It is getting more and more complicated here. Almost all parties at war are located in close proximity to this region in Northern Syria. Most notably the Turkish army, acting as an occupant, wants to take Minbic – an endeavour which, although announced by Turkish president Erdoğan, has so far failed due to the resistance of the local population, as well as the US and Russia.
The city of Minbic was liberated on August 12, 2016 by the Syrian Democratic Forces (SDF, arabic: QSD), thus ending the "Islamic State's" (ISIS) rule of more than two and half years. Shortly before the liberation offensive started, the Minbic Military Council had been set up on May 31, 2016 by the QSD under the leadership of the Kurdish People's and Women's Defense Units (YPG/YPJ). It exercises military control over the Minbic region, located about 100 kilometres southwest of Kobanê, which became known worldwide for its resistance. In autumn 2016, the Military Council handed over the region's administration to the provisional Minbic Civic Council. Consisting of Arabs, Kurds, Turkmens and Circassians, the Civic Council has renamed itself the Minbic Democratic Civilian Administration Council on March 12, 2017 and expanded in size in order to heighten its democratic legitimation.
The significance of Minbic derives not only from its geostrategic location in the Syrian context, but also from the political system which has been established there from August 2016, namely with the Minbic Democratic Civilian Administration Council which holds a very high democratic standard and is supposed to serve as a model for a new democratic Syria. This will be the focus of this interview which was conducted with the key representatives of the Democratic Administration's legislative, among them the co-chairs Sozdar Xalit (Kurd) und Faruk Maschi (Arab), as well as Emel Bozgeyik (Turkmen), Muhamed Dolmusch (Turkmen), Muhamed Tarik (Circassian) und Abdo Mustafa (Kurd).
What kind of a city was Minbic before the war in Syria?
All: Until 2011, about eighty percent of Minbic's population of roughly 100,000 were Arabs. However, more than ninety years ago the majority of the population had been Circassian. Shortly before the ongoing war, Kurds made up close to 15 percent, while Circassians and Turkmens together accounted for only about five percent of the overall population in Minbic. Several decades ago a small Armenian community had existed as well, which emigrated to Aleppo though.
Both commerce and agriculture have always been well developed in Minbic. Economically the city was in quite a good shape. The level of education is quite high as compared to the surrounding areas.
Maschi: The region's 63 Arabic tribes convened regularly for many years and came to terms with the state, but in general did not actively support it. The two biggest tribes sent one deputy respectively to the Syrian parliament.
What was the period between the beginning of the Syrian uprising and war until shortly before ISIS' rule like in Minbic?

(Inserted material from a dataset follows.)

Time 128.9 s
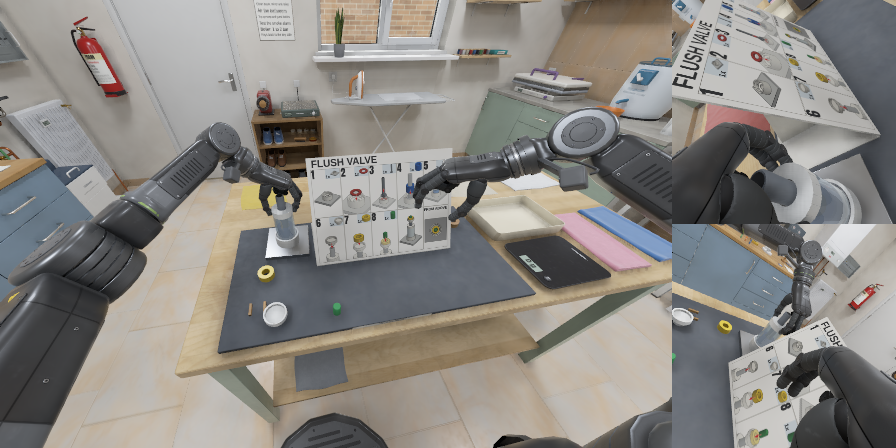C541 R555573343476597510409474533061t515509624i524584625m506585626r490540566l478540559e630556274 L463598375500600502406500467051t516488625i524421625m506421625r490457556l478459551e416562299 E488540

All: The city of Minbic and its surroundings positioned themselves quickly against the Baath regime from spring 2011 onwards. But there were heated discussions on whether resistance should be peaceful or armed.

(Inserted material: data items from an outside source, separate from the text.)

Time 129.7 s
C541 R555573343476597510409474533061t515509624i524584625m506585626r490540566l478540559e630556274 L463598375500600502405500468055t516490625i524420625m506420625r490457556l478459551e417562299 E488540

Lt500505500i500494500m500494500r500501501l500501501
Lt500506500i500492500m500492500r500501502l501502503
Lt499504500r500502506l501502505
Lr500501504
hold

Dolmusch: This discussion was held among Arabs as well as Turkmens. While the latter organised themselves peacefully initially, a lot of them quickly changed their mind when weapons, money and military training was pressed on by Turkey. Thus the Turkmen society was of two opinions.

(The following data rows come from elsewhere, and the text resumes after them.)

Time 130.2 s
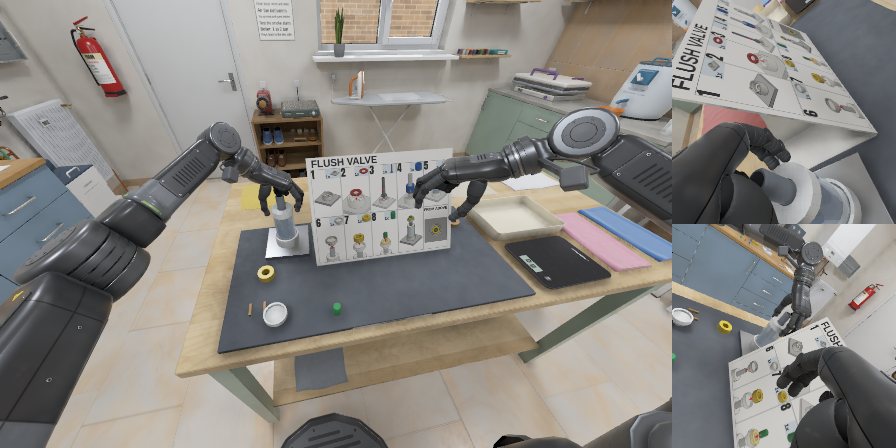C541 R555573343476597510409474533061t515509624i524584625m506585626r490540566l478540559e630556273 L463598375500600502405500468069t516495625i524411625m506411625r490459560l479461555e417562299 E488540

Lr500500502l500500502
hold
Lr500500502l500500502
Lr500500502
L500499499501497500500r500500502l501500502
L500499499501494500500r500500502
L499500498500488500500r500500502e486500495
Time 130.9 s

Maschi: I, together with my tribe positioned myself against the regime, but rejected armed aggression. But many were in favour of them and the Arabs were of divided opinions. Hardly anyone was on the side of the regime.
All: From 2011, up to 76 oppositional military brigades formed quickly, all convening under the label of the Free Syrian Army (FSA). Politically, the Kurds got organised mostly in the Movement for a Democratic Society (TEV-DEM), an alliance of several Kurdish parties including the Democratic Union Party (PYD), which quickly rose to be the major force of Kurds throughout Syria. On the military level, they assembled mostly under the Al-Akrad group, which belonged to the more progressive parts of the FSA and was on friendly terms with the YPG/YPJ.
FSA rule in Minbic from July 2012 at first led to more political freedom but it was a very chaotic period. Most FSA fighters on the one hand could not cope with basic administrative tasks and on the other they began to enrich themselves. Having plundered state institutions, they robbed civilians. After a few months the FSA turned more repressive and started to fight among each other. The population became dissatisfied. It was quite easy for the Al-Nusra Front, the Syrian Al-Qaida which was growing in strength, to seize power in spring 2013.
Right at the beginning, Al-Nusra introduced sharia law and exerted greater political pressure. Many people who were accused of criminal acts got their hand chopped off. Theft, too, was part of Al-Nusra fighters methods. While the FSA curtailed TEV-DEM's political work in the villages, Al-Nusra began to oppress TEV-DEM in the city as well. In short, Al-Nusra's short rule was far from social justice and freedom and was heading speedily towards dictatorship and chaos. Thus, ISIS with it's assertion of absolute Islam and a just system encountered no difficulties in grabbing the power in Minbic.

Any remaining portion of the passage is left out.